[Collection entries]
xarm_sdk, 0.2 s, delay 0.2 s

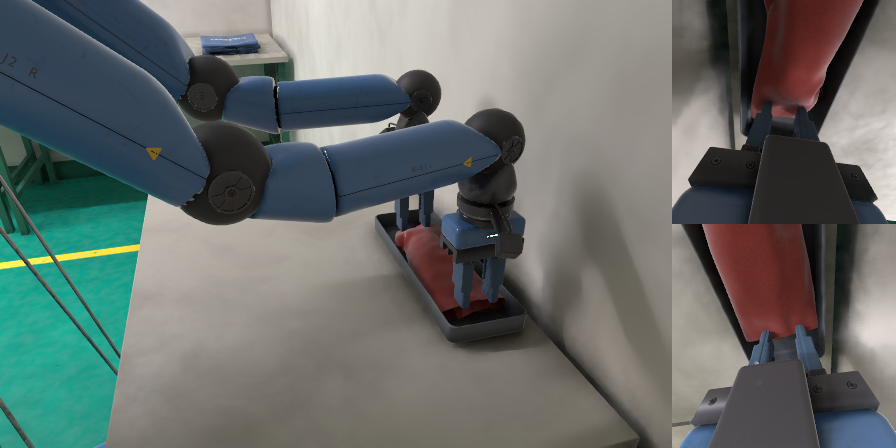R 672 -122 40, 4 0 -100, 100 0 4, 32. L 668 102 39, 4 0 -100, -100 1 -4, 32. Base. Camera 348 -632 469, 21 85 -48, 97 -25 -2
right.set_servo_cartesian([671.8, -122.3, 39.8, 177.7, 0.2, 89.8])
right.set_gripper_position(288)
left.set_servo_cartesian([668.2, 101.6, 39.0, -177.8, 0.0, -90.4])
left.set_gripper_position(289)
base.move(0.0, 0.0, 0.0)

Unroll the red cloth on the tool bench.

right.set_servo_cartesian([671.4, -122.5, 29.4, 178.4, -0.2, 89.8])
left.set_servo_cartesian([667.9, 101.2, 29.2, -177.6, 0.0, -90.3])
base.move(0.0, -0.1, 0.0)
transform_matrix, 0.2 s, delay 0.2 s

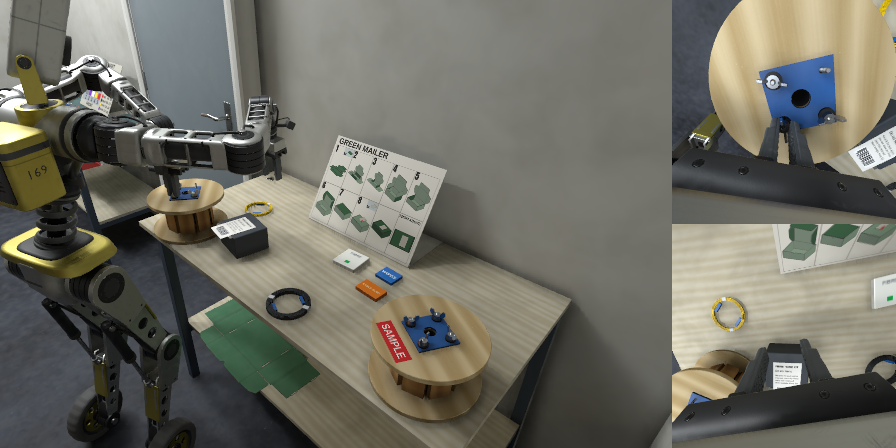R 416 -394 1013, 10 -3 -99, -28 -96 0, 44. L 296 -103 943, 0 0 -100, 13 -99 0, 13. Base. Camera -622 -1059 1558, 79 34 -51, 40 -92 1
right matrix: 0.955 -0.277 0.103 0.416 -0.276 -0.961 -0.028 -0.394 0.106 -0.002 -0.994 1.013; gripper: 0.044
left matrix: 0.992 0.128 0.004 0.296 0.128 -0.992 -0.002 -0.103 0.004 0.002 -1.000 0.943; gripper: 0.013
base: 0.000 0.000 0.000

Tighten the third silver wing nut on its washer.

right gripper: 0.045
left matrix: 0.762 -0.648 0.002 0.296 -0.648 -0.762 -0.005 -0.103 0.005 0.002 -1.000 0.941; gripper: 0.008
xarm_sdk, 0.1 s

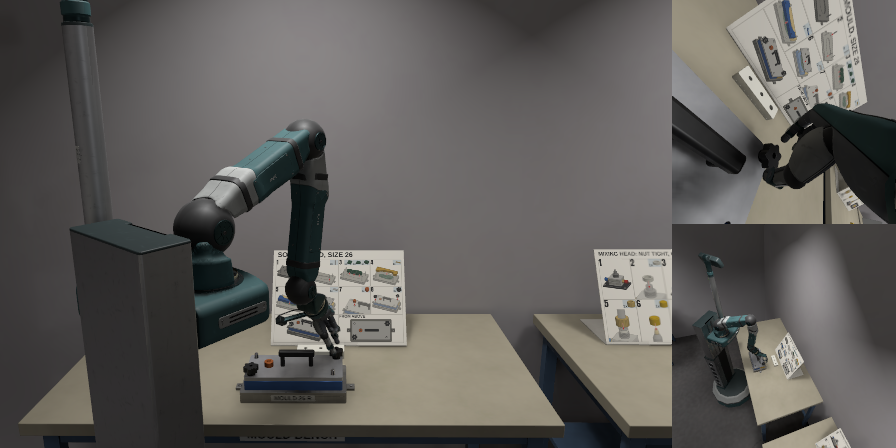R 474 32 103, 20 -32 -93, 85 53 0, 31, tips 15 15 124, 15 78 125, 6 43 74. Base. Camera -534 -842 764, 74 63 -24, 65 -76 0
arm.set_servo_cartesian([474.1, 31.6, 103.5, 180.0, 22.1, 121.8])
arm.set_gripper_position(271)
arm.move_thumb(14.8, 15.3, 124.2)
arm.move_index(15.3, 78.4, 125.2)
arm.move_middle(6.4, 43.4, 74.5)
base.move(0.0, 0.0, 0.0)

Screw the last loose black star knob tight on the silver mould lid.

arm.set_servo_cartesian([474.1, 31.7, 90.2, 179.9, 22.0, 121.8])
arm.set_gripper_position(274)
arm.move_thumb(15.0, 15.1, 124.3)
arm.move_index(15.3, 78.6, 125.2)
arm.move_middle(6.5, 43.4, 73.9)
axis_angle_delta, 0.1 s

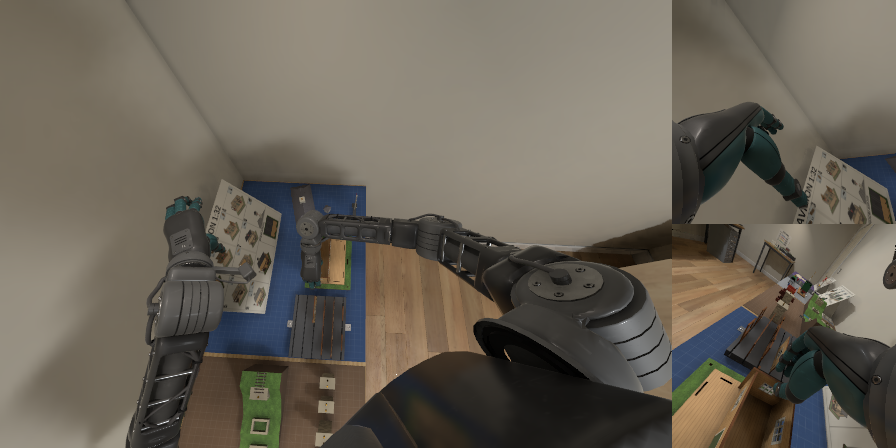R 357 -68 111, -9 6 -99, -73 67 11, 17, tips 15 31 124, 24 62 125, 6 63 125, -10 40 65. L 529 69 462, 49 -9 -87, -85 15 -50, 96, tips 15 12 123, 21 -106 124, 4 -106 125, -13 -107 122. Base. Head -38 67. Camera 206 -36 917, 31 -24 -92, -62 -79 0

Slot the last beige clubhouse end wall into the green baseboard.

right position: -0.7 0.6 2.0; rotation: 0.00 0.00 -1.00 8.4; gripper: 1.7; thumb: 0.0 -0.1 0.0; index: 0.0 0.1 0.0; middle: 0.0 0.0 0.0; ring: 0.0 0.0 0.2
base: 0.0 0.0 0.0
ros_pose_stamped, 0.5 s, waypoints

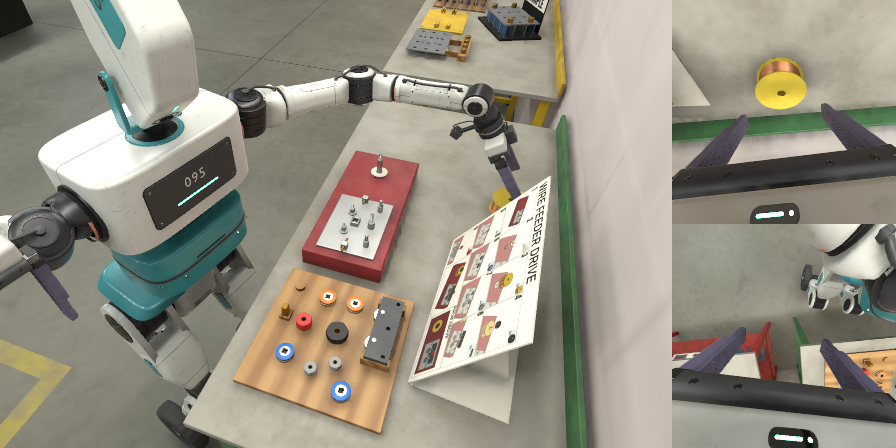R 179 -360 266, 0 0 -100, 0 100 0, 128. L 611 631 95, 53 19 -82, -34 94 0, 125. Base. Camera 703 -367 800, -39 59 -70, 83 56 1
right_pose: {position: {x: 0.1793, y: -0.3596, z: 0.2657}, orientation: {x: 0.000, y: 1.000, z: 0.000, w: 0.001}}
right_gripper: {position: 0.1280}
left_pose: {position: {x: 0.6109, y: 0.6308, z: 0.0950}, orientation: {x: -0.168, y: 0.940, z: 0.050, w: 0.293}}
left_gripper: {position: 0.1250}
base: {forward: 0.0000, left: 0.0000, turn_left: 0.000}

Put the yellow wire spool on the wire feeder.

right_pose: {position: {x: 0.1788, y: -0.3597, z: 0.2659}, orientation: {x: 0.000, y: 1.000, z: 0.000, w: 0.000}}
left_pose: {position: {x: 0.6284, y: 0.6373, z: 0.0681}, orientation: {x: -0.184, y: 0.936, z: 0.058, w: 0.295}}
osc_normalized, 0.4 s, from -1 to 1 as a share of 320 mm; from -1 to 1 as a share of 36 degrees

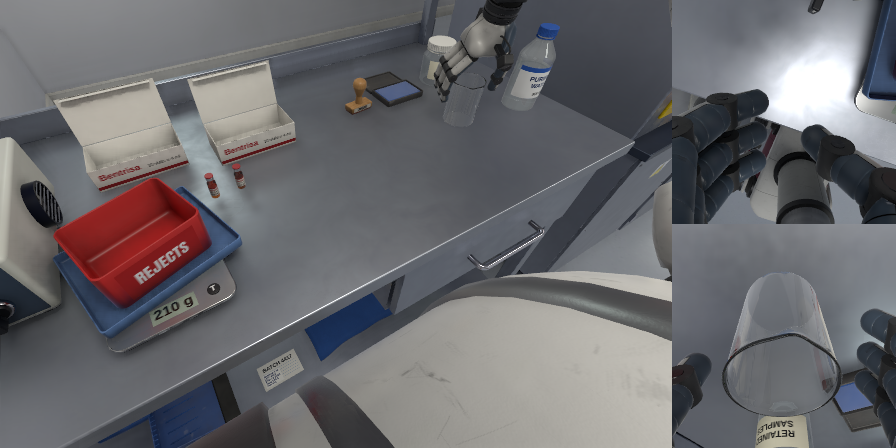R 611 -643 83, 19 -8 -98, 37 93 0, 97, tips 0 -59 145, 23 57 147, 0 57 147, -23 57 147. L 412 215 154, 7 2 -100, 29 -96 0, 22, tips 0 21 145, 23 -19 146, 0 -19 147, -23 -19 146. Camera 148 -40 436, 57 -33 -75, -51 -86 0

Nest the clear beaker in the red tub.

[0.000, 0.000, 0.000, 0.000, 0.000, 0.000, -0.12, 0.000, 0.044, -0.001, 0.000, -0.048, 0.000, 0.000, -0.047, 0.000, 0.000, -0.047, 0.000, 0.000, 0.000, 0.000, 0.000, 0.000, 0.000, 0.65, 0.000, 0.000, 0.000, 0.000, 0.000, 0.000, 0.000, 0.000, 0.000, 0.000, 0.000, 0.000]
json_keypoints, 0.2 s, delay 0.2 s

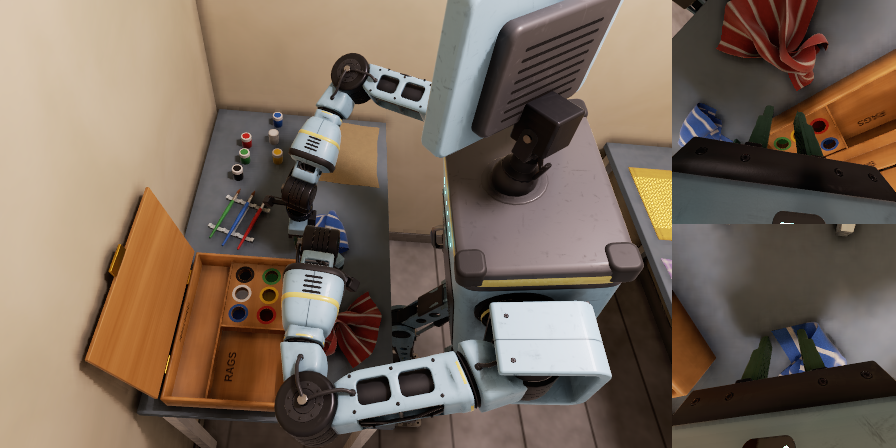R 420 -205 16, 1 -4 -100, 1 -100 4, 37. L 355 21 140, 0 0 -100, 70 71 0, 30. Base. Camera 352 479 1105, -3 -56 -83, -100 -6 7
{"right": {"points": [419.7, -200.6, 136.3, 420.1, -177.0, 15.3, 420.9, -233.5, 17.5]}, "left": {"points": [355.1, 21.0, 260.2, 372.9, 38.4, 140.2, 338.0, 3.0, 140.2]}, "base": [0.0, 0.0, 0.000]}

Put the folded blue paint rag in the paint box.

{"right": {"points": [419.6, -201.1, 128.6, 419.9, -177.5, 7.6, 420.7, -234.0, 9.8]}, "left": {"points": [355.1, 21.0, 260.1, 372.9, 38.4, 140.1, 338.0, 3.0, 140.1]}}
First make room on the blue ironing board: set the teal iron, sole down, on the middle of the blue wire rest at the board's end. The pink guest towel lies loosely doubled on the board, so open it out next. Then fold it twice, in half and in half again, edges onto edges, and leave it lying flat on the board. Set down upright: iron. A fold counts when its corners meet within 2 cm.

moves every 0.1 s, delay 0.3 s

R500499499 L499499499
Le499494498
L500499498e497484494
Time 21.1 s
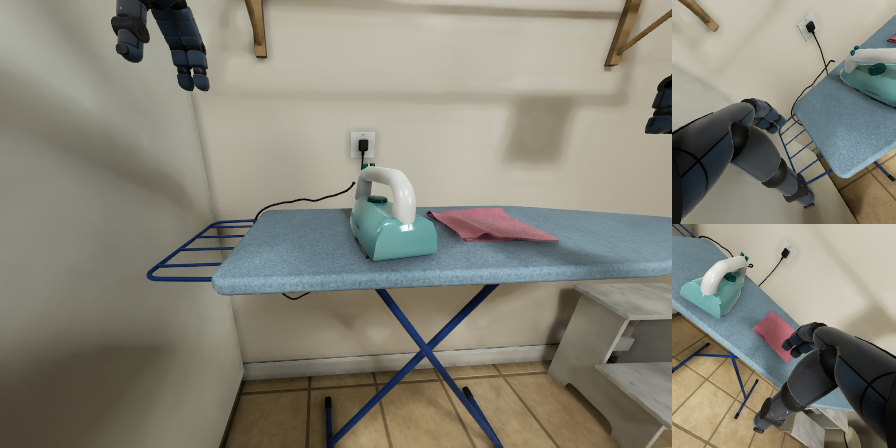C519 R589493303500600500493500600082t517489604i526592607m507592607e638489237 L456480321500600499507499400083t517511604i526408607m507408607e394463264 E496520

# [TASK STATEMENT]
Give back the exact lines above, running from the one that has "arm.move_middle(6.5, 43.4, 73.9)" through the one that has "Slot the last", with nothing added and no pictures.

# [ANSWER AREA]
arm.move_middle(6.5, 43.4, 73.9)
axis_angle_delta, 0.1 s

R 357 -68 111, -9 6 -99, -73 67 11, 17, tips 15 31 124, 24 62 125, 6 63 125, -10 40 65. L 529 69 462, 49 -9 -87, -85 15 -50, 96, tips 15 12 123, 21 -106 124, 4 -106 125, -13 -107 122. Base. Head -38 67. Camera 206 -36 917, 31 -24 -92, -62 -79 0

Slot the last beige clubhouse end wall into the green baseboard.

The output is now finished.